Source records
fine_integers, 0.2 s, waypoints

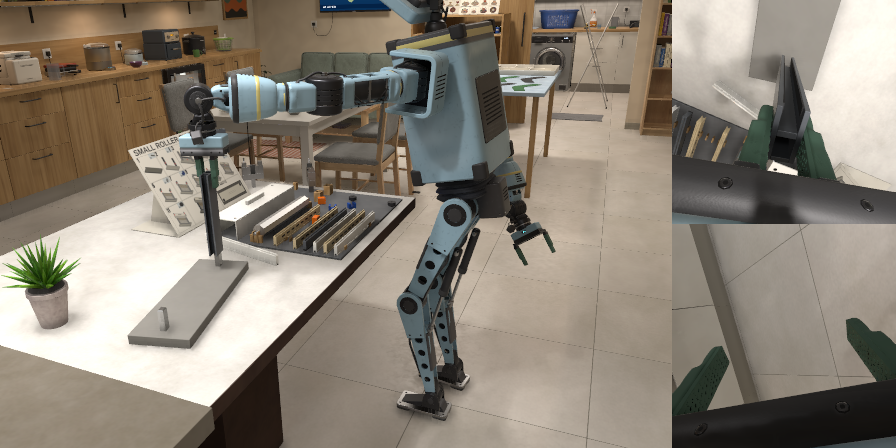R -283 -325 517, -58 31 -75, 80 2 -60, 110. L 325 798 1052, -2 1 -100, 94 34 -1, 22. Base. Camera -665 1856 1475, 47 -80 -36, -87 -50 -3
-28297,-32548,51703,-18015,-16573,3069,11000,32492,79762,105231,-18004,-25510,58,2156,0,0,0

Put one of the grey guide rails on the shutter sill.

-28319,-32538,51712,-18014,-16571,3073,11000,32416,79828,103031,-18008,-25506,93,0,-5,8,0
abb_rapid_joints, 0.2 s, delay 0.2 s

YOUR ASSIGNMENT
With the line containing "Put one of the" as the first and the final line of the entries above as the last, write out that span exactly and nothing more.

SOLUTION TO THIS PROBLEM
Put one of the grey guide rails on the shutter sill.

-28319,-32538,51712,-18014,-16571,3073,11000,32416,79828,103031,-18008,-25506,93,0,-5,8,0
abb_rapid_joints, 0.2 s, delay 0.2 s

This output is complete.